I was proud to lead the House in passing a new Farm Bill earlier this month, clearing a major hurdle as we work to reinforce this critical safety net for producers and bolster food security for our country.

While the Farm Bill is commonsense for South Dakota, it takes quite a feat to push something like this through the House. In 1963, more than 200 of the nation’s 435 congressional districts were defined as rural. Fifty years later, just over 30 districts carried that same distinction. It’s a shift that has dramatically changed the context in which federal policies are debated – a shift that requires rural representatives to fight harder than ever to be heard.

We began holding field hearings and listening sessions more than a year before the September 2018 deadline, a process I was honored to be part of. We’ve also been working to expand support outside of the Agriculture Committee, which helped secure passage on the House floor.

The House-passed Farm Bill, if enacted, would renew much of the 2014 legislation. Jerry Schmitz, who leads the South Dakota Soybean Association, explains the bill maintains “a strong crop insurance program, along with commodity program reform that will assist farm families, especially young farm families.” That’s especially important, given that commodity prices are 40 to 50 percent lower than they were five years ago. 

The legislation also maintains strong livestock disaster programs. “Without these programs,” said Jodie Anderson, Executive Director of South Dakota Cattlemen’s Association, “our ability to feed the world would be diminished.”

While critical programs are preserved, we did make some tweaks to ensure greater accuracy and accountability.

For instance, during 2014 Farm Bill implementation, the USDA elected to prioritize county yield data from its National Agricultural Statistics Service (NASS), which has proven unreliable in many cases. Using language I authored, the House-passed Farm Bill directs USDA to prioritize crop insurance data instead, which is a more dependable source.

Additionally, we increase CRP acreage to 29 million acres, a priority for many South Dakota outdoorsmen.
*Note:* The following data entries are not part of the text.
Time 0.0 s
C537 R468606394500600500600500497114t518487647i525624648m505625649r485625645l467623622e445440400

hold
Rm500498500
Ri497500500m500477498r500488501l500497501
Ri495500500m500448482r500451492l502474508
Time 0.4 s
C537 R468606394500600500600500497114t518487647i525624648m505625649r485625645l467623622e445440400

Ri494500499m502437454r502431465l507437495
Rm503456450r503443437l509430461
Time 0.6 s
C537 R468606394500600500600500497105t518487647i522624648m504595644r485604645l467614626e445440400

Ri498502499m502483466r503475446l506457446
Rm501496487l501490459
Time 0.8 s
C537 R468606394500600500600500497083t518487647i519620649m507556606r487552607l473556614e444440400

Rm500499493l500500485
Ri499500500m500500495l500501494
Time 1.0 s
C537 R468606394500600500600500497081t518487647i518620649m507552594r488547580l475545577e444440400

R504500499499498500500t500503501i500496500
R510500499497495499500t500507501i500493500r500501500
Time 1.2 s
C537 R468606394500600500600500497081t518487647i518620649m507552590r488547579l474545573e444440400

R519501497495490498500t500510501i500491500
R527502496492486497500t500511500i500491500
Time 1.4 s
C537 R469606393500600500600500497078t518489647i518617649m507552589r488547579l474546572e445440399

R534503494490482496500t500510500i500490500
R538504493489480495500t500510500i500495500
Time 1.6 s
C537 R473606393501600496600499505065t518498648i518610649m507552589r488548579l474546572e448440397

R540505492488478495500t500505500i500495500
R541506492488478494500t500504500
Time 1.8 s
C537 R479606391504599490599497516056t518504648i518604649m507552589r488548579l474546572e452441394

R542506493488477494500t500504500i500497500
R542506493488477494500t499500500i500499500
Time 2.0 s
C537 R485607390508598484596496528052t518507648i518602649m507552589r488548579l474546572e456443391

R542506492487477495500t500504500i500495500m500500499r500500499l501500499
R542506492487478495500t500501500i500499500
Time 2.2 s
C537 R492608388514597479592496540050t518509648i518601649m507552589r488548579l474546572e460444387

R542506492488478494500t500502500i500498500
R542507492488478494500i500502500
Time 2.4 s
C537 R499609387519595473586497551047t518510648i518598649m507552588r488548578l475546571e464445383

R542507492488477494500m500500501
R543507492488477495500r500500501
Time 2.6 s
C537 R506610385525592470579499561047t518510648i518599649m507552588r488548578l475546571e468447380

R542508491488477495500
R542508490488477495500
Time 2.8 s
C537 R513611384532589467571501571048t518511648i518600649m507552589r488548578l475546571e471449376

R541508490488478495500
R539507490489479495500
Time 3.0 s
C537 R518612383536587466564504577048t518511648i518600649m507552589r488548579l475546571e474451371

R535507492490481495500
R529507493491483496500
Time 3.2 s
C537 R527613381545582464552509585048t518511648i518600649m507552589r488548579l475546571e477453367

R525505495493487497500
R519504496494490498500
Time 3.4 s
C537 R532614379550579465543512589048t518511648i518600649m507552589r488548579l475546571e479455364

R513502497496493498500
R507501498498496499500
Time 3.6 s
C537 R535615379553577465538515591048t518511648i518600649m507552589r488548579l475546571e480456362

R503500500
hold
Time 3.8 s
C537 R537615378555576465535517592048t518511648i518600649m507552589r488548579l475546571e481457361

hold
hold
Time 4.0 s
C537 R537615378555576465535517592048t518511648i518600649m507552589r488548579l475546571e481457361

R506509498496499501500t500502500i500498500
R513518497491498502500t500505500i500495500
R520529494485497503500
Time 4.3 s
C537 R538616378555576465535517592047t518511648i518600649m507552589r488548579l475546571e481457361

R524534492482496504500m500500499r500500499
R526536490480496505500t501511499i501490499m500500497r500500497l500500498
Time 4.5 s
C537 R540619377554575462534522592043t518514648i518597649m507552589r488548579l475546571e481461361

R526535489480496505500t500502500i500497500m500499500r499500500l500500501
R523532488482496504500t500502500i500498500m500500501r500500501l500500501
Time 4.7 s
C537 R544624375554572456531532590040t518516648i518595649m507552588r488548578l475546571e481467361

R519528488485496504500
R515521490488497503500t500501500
At the same time, each state’s allotment of CRP acres is based on its historical data, which I previously pressured the USDA to do.

The legislation also includes support for rural broadband and builds on the economic success of tax reform by requiring able-bodied, non-elderly individuals without young children to work or participate in work training for 20 hours per week in order to receive the benefits.

All in all, the Farm Bill “protects producers while respecting the taxpayer dollars we all contribute,” as Scott VanderWal, President of the South Dakota Farm Bureau, explained.

As I said before, I was thrilled to see the House come together and pass a strong Farm Bill. Next, the legislation must be debated in the Senate before making it to President Trump’s desk. For many producers, this legislation has provided a necessary safety net during these tougher years. But from a broader perspective, the Farm Bill ensures the American people continue to have access to the world’s safest, most reliable, and most abundant food supply.